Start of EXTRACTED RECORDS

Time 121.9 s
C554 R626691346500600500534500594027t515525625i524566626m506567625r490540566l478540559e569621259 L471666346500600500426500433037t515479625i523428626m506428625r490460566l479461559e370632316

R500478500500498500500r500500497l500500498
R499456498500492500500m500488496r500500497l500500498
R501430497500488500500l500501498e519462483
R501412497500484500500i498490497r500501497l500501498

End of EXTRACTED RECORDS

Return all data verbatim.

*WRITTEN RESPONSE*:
Time 121.9 s
C554 R626691346500600500534500594027t515525625i524566626m506567625r490540566l478540559e569621259 L471666346500600500426500433037t515479625i523428626m506428625r490460566l479461559e370632316

R500478500500498500500r500500497l500500498
R499456498500492500500m500488496r500500497l500500498
R501430497500488500500l500501498e519462483
R501412497500484500500i498490497r500501497l500501498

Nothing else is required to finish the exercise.